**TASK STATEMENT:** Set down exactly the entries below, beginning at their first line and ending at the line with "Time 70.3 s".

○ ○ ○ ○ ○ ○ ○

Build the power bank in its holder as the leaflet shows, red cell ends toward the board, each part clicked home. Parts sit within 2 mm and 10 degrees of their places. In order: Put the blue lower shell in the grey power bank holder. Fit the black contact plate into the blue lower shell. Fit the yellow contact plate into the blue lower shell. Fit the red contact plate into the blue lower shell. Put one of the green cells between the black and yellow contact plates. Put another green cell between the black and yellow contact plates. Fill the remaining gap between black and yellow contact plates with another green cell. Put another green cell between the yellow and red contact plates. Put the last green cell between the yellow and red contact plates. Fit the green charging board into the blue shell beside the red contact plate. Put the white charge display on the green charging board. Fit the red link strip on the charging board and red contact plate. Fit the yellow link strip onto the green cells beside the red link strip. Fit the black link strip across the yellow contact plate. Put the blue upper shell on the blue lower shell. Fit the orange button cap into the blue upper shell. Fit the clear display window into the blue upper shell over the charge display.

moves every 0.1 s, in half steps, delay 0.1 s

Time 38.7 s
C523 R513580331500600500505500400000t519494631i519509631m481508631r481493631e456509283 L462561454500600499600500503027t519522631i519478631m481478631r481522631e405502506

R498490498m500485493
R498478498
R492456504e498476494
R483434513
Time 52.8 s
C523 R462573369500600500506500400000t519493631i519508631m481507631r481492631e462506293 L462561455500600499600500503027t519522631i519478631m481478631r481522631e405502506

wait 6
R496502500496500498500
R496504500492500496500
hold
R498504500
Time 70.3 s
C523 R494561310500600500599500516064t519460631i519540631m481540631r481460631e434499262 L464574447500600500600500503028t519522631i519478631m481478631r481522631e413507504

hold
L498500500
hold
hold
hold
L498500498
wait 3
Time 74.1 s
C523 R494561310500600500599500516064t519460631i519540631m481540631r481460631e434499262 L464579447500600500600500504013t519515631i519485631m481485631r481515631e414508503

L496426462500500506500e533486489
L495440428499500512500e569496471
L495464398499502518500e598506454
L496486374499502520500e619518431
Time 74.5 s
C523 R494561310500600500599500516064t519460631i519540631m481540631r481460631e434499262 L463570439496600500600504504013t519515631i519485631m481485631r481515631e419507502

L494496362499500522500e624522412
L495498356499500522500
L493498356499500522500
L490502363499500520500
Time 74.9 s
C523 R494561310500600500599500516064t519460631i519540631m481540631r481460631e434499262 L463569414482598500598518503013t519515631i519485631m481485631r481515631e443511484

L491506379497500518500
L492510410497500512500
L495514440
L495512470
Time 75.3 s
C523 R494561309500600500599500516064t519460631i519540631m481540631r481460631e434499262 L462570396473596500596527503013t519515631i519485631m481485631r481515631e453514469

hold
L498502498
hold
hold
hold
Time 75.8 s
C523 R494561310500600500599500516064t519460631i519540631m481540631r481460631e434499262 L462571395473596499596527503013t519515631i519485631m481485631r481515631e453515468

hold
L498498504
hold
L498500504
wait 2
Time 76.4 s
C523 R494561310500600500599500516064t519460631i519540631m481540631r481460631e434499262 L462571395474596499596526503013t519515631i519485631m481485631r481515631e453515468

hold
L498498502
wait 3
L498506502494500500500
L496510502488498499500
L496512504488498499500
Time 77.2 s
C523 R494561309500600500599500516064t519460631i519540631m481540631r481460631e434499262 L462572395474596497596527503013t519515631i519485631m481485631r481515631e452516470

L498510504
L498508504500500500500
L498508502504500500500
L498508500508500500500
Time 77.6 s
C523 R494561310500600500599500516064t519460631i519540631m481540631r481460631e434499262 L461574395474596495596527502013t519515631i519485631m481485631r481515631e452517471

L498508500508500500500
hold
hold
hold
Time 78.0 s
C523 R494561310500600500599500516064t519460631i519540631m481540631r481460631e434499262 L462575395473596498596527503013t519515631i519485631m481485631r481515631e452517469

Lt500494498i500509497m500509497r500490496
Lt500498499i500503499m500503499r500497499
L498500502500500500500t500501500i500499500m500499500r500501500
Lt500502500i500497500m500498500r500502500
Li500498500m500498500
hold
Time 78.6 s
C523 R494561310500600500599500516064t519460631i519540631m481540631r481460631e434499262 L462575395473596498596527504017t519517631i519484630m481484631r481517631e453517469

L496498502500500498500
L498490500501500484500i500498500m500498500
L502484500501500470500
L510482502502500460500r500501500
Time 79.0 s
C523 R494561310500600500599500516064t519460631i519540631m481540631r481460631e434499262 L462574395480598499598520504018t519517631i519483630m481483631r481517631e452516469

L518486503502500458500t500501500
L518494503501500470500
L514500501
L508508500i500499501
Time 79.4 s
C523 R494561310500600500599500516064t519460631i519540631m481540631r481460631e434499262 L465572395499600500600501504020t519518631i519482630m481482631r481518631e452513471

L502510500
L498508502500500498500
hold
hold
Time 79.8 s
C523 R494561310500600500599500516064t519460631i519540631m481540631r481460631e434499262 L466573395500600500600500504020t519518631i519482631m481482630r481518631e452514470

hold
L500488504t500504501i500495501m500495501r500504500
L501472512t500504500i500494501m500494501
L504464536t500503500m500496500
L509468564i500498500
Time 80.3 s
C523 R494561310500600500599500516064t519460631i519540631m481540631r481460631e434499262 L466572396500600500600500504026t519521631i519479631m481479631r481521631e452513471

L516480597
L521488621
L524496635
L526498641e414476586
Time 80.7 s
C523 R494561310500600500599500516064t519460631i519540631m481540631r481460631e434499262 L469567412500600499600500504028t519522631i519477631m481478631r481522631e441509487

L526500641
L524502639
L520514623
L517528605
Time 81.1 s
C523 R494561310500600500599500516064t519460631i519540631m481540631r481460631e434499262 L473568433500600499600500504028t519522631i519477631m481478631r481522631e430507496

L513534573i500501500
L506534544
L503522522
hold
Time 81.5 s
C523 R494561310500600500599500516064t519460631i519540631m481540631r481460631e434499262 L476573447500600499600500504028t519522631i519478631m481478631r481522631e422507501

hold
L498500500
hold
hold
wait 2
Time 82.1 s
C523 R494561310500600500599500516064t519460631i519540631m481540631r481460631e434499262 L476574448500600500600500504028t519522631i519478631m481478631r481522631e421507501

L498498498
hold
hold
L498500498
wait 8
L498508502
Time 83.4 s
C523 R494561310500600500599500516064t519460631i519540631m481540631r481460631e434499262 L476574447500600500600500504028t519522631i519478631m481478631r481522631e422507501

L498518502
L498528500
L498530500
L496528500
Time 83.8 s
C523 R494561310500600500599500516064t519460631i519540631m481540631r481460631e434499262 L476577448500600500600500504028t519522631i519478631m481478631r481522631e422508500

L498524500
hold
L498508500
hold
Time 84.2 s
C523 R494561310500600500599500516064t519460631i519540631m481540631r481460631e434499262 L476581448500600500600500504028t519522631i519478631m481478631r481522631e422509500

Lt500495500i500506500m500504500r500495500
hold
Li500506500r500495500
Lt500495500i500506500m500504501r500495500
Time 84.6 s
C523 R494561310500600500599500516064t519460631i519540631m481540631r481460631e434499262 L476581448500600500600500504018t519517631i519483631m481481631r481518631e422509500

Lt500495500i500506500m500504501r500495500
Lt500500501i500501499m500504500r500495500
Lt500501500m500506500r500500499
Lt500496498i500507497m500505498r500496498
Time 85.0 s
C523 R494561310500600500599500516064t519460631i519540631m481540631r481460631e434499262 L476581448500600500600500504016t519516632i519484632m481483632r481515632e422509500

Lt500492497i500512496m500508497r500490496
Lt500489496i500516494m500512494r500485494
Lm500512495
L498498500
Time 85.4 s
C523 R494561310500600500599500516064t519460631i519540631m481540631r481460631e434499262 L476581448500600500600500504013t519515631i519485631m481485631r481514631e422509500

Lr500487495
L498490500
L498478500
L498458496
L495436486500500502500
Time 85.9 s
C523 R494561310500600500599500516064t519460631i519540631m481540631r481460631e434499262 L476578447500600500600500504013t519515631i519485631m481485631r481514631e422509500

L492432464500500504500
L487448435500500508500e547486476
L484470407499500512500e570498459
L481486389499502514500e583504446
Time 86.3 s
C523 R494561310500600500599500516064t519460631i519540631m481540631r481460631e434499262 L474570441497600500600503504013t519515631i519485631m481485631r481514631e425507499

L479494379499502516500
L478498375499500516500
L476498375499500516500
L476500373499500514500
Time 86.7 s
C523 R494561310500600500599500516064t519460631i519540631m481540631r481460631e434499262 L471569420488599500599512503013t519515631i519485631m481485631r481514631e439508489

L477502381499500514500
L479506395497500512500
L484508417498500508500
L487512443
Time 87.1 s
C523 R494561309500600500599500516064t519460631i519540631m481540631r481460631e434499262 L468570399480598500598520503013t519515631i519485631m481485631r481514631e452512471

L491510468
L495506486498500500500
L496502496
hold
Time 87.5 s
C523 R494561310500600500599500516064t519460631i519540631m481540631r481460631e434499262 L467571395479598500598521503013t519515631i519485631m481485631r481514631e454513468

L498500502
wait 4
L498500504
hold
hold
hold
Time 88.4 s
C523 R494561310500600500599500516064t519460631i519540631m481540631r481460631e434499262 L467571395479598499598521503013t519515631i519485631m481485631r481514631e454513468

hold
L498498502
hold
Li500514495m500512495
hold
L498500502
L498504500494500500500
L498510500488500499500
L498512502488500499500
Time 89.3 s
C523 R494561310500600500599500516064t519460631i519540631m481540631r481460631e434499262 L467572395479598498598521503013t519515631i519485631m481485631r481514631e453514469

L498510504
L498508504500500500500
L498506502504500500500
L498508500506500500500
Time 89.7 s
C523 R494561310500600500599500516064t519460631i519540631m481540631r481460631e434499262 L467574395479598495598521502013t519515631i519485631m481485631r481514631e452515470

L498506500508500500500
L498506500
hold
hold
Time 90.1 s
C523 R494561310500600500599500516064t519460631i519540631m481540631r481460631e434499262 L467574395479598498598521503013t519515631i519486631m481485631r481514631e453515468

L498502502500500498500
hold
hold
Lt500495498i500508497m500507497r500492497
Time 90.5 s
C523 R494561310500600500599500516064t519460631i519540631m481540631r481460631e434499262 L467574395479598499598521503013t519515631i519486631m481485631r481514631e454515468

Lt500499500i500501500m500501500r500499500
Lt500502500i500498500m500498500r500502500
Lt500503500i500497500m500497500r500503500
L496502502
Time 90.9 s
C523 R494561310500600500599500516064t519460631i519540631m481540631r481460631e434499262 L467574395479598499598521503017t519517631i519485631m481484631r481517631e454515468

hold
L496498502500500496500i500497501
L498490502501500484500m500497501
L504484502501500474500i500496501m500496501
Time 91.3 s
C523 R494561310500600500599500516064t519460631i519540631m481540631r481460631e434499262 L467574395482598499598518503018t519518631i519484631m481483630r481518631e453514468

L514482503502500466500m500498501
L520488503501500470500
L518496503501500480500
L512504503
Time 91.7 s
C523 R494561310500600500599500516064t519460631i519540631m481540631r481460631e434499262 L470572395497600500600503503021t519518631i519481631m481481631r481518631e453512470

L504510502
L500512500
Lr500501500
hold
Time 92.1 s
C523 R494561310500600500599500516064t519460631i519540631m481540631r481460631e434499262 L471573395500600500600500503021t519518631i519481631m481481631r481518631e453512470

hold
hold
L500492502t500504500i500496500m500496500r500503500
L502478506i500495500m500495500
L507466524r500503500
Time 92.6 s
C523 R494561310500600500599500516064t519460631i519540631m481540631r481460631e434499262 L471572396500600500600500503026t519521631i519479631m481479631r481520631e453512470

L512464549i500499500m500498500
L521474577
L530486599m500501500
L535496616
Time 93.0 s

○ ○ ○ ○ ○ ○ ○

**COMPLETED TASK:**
Build the power bank in its holder as the leaflet shows, red cell ends toward the board, each part clicked home. Parts sit within 2 mm and 10 degrees of their places. In order: Put the blue lower shell in the grey power bank holder. Fit the black contact plate into the blue lower shell. Fit the yellow contact plate into the blue lower shell. Fit the red contact plate into the blue lower shell. Put one of the green cells between the black and yellow contact plates. Put another green cell between the black and yellow contact plates. Fill the remaining gap between black and yellow contact plates with another green cell. Put another green cell between the yellow and red contact plates. Put the last green cell between the yellow and red contact plates. Fit the green charging board into the blue shell beside the red contact plate. Put the white charge display on the green charging board. Fit the red link strip on the charging board and red contact plate. Fit the yellow link strip onto the green cells beside the red link strip. Fit the black link strip across the yellow contact plate. Put the blue upper shell on the blue lower shell. Fit the orange button cap into the blue upper shell. Fit the clear display window into the blue upper shell over the charge display.

moves every 0.1 s, in half steps, delay 0.1 s

Time 38.7 s
C523 R513580331500600500505500400000t519494631i519509631m481508631r481493631e456509283 L462561454500600499600500503027t519522631i519478631m481478631r481522631e405502506

R498490498m500485493
R498478498
R492456504e498476494
R483434513
Time 52.8 s
C523 R462573369500600500506500400000t519493631i519508631m481507631r481492631e462506293 L462561455500600499600500503027t519522631i519478631m481478631r481522631e405502506

wait 6
R496502500496500498500
R496504500492500496500
hold
R498504500
Time 70.3 s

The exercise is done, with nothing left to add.